If the Internet and the effects of social networks now determined the aggregation of the forces of denial and relayed information outside the national borders, those media enhanced the universal dimension of the Tunisian Revolution and amplified its symbolic message at the global level. The emulation power of the event resulted from an astounding combination of the insurrectional facts, the episodes that emptied the top executive circles of the State and the network effects created by the planetary media. In the same way as  the  communication pattern made of Sidi Bouzid, a hamlet in the Centre-West of Tunisia, a “referential marker” on Twitter (hash Tag), of the injunction degage! (Clear off!)  a universal slogan and of the qualifier jasmine a word censored by the Chinese cyber-police, so did the Web disseminate information, magnify its impact, offer it for readership and commentary in a quasi-instantaneous manner, both on computer screens and in newsrooms around the world. The fabric of that virtual communication has in turn triggered a wave of indignation, imposed a follow up of events, and built an international opinion confronting executive authorities taken unawares. Between insurrectional action, blind repression,  the making of information and emotion, the Tunisian epicenter, relayed by the might of globalised technology, turned into a laboratory where was observed the awakening to equality and liberty which anchored consciences, shattered the régime from inside, broke  the wall of indifference that prevailed abroad. The hearth of in-motion events appears as a pole of political emotion, created an unsuspected shock in a world numbed after the unsurpassed 9/11 events, paralyzed by the depressing effects of the 2008 financial crisis, divided by the egotism of immediate vested interests.
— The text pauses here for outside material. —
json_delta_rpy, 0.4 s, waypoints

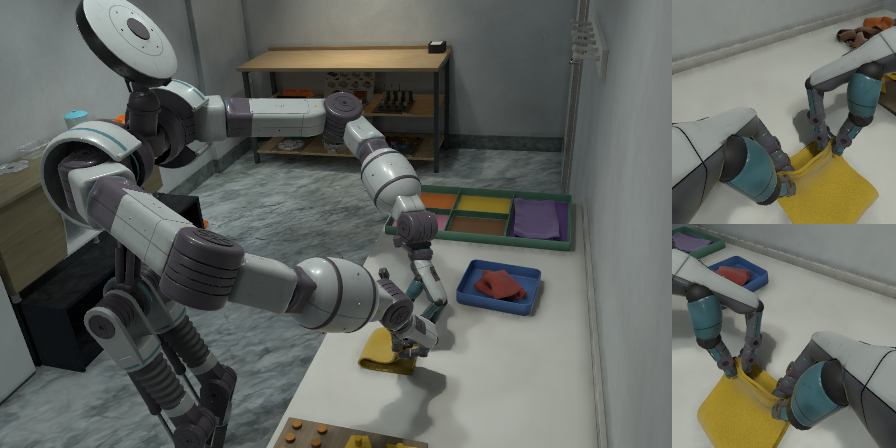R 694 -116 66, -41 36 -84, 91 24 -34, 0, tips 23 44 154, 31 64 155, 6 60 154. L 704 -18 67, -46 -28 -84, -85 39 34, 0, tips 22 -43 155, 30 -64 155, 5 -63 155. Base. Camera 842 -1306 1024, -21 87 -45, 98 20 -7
In spite of the uncertainties as to what is to become of Tunisia and its environment, this national Revolution looks like a broader event that cracked a numb geo-political order. The event unlocked the fortress of a State deemed stable and outplayed a political-financial management system which, not limited to the State confines, stretched well beyond it.  It broke the purring confidence which used to lubricate agreements and profits and disturbed the tranquility of a lazy balance. Like an earthquake with unpredictable replicas, the Tunisian explosion foreshadowed unknown changes, making phenomena thought to stand miles away from one another move closer, coupling seemingly irreconcilable horizons. By crystallizing a conflation between local events and an international audience, revealing the fusion of individual aspirations to democracy and world empathy, that political liberation has disclosed connections that prefigure a re-composition of social relations and, may be, the physiognomy of planetary regional groupings.
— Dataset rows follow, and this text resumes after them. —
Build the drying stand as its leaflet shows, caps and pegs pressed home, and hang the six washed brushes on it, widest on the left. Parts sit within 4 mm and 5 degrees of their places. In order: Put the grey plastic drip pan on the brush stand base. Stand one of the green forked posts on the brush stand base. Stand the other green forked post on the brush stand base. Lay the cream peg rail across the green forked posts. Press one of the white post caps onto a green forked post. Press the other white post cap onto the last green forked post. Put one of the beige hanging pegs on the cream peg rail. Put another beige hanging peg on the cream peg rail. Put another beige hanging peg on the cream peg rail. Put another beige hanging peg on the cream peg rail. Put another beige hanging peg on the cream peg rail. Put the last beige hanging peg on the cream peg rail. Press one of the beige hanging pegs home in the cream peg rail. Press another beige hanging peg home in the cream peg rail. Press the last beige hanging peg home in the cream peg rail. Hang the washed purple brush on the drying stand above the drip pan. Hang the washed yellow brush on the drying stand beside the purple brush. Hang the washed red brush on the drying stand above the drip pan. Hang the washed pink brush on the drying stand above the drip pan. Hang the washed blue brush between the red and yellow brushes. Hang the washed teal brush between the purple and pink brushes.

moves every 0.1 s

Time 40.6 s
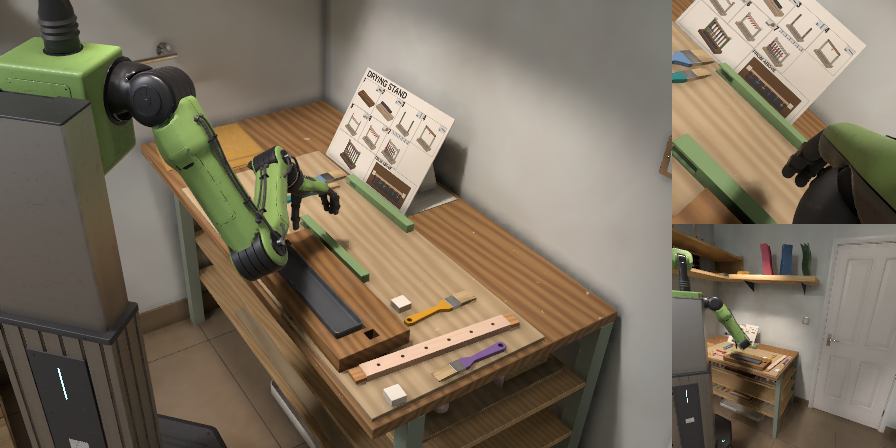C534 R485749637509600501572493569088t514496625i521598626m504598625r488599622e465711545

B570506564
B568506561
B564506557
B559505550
At the time when murderous dramas are enacted in Yemen, Libya, Bahrain, and Syria, and when the ground swell of revolts for freedom continues in blood and shilly-shallying, these historian’s reflections on a revolutionary segment may seem derisive. They are most certainly temporary and, with the impossibility of writing such history in the making, they testify to the complexity of the issues re-energized by revolutionary inload. Not only does the oxygen generated by that mysterious tectonic destabilize a frozen image of countries thought to be predictable, but it also involves the fear of the advent of impromptu rules and unexpected partners. Like fear, when pressure changes places, the reversal of the battle of wills begets, for a while, contradictory possibles.  Can one foresee the effects of an emotional impact still persistent in areas where people are still dying?  For the moment, in the face of the hesitancy of the leaders from the Northern countries and the concern of the political and economic circles they contributed to create, new actors are entering the stage and changing the new state of affairs. Though reluctant, men and women, from those countries subjected to an order that has become unbearable, still keep a gleam of hope for changes one wishes to be irreversibly on their way to a more democratic life, in Tunisia as elsewhere.

In the manner of a sphinx, the Tunisian Revolution has not revealed all its enigmas.